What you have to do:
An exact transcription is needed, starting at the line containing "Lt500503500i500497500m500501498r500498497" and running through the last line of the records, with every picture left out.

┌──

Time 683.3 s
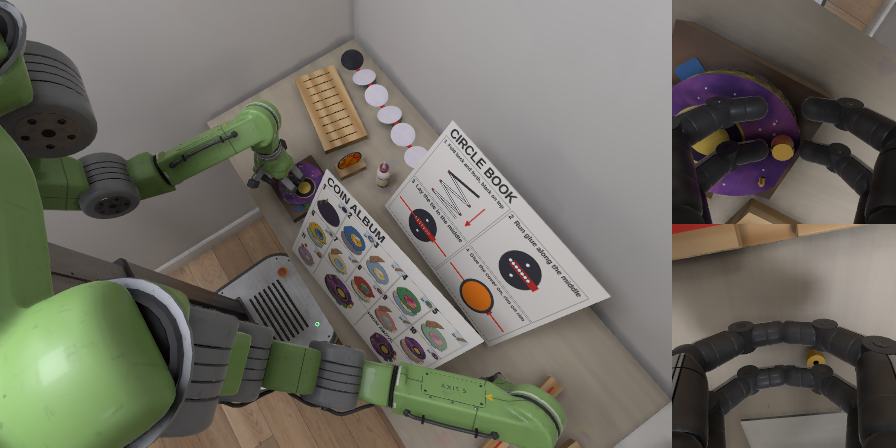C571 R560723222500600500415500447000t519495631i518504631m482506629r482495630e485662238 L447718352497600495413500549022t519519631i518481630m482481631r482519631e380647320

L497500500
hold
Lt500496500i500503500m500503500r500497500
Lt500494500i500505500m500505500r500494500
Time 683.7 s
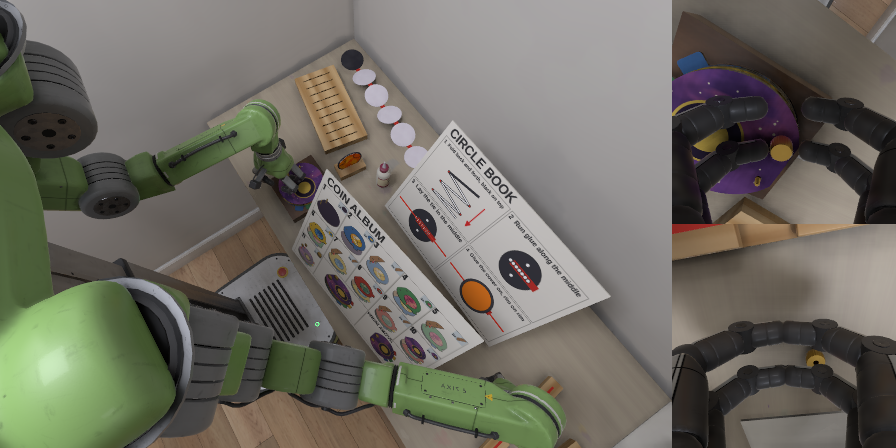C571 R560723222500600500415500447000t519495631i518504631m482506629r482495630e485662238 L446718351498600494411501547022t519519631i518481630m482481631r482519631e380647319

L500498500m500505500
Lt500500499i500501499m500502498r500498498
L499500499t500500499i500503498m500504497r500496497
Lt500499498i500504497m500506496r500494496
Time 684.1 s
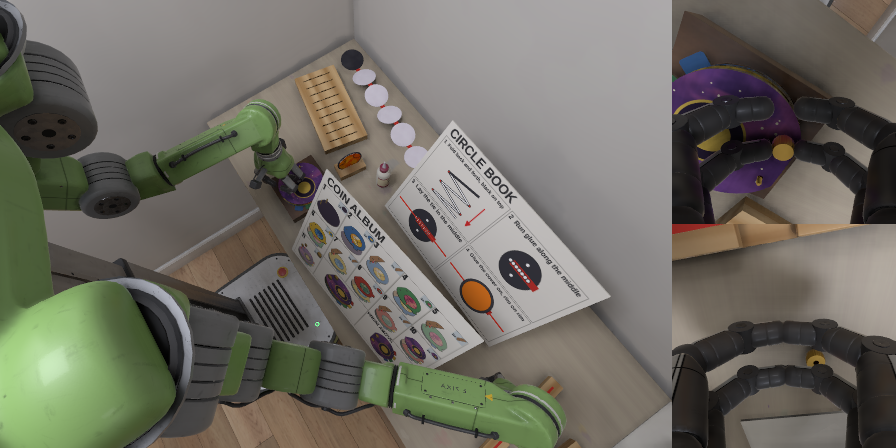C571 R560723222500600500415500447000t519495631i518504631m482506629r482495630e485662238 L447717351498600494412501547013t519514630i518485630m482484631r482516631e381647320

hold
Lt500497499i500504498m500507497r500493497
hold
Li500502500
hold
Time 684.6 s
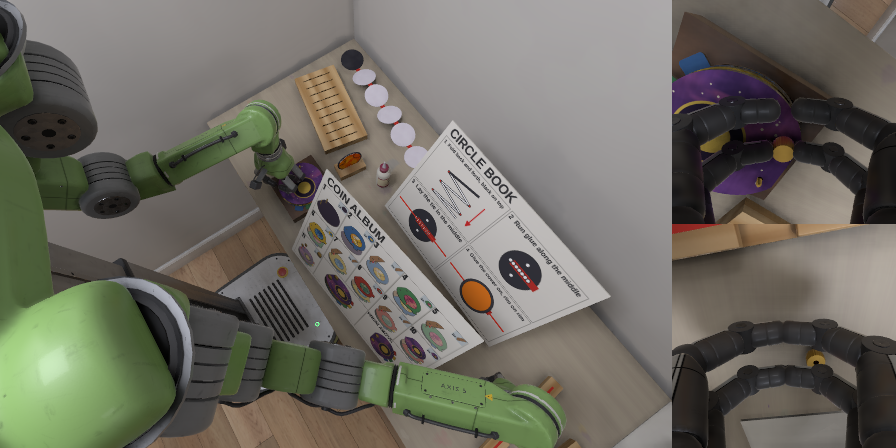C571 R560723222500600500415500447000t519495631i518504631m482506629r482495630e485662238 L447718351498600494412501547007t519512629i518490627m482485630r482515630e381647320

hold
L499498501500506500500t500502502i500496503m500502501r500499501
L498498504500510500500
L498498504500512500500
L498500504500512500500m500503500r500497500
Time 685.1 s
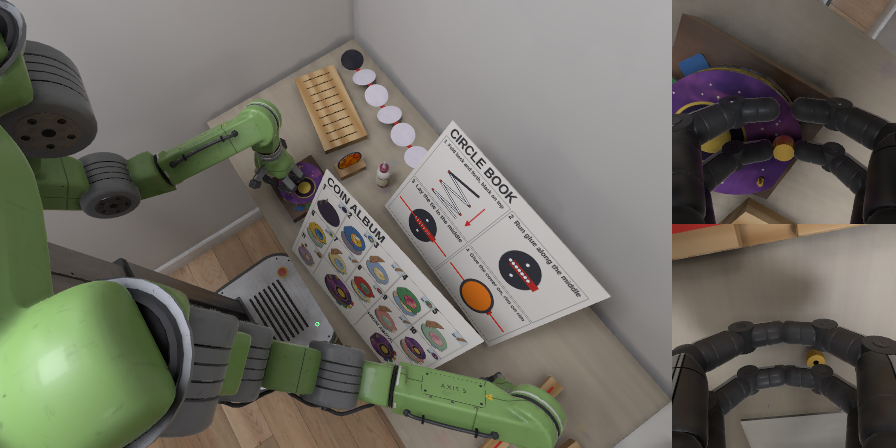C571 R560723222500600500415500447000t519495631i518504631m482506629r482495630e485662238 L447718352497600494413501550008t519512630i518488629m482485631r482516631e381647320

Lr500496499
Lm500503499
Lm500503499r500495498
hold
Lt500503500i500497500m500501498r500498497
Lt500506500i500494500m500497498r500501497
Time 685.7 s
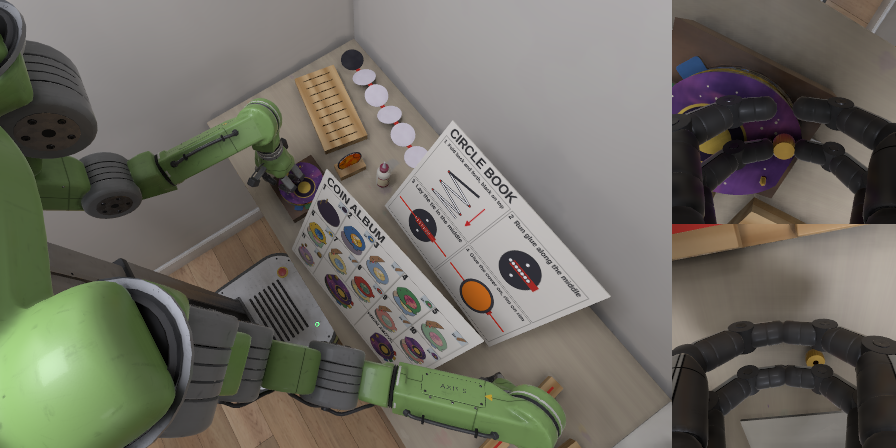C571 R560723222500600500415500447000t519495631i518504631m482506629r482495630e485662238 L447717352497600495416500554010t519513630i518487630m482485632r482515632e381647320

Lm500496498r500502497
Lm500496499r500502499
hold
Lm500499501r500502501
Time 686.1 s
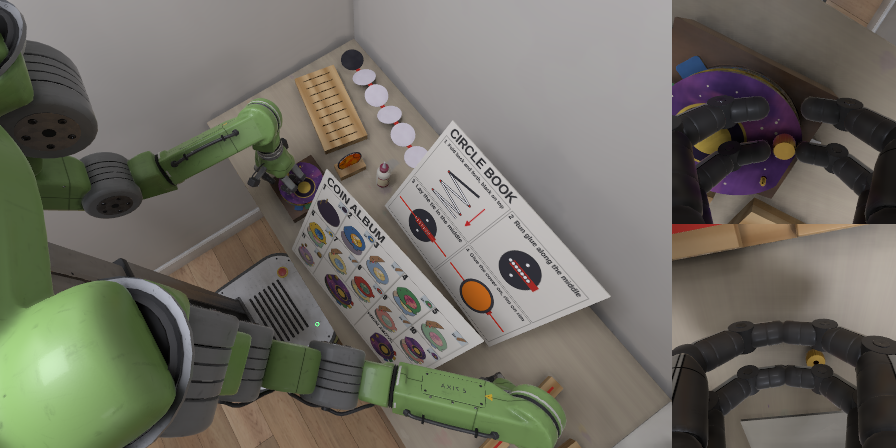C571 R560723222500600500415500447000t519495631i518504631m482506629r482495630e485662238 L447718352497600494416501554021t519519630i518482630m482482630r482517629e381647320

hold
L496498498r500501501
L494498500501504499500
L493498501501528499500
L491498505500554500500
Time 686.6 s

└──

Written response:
Lt500503500i500497500m500501498r500498497
Lt500506500i500494500m500497498r500501497
Time 685.7 s
C571 R560723222500600500415500447000t519495631i518504631m482506629r482495630e485662238 L447717352497600495416500554010t519513630i518487630m482485632r482515632e381647320

Lm500496498r500502497
Lm500496499r500502499
hold
Lm500499501r500502501
Time 686.1 s
C571 R560723222500600500415500447000t519495631i518504631m482506629r482495630e485662238 L447718352497600494416501554021t519519630i518482630m482482630r482517629e381647320

hold
L496498498r500501501
L494498500501504499500
L493498501501528499500
L491498505500554500500
Time 686.6 s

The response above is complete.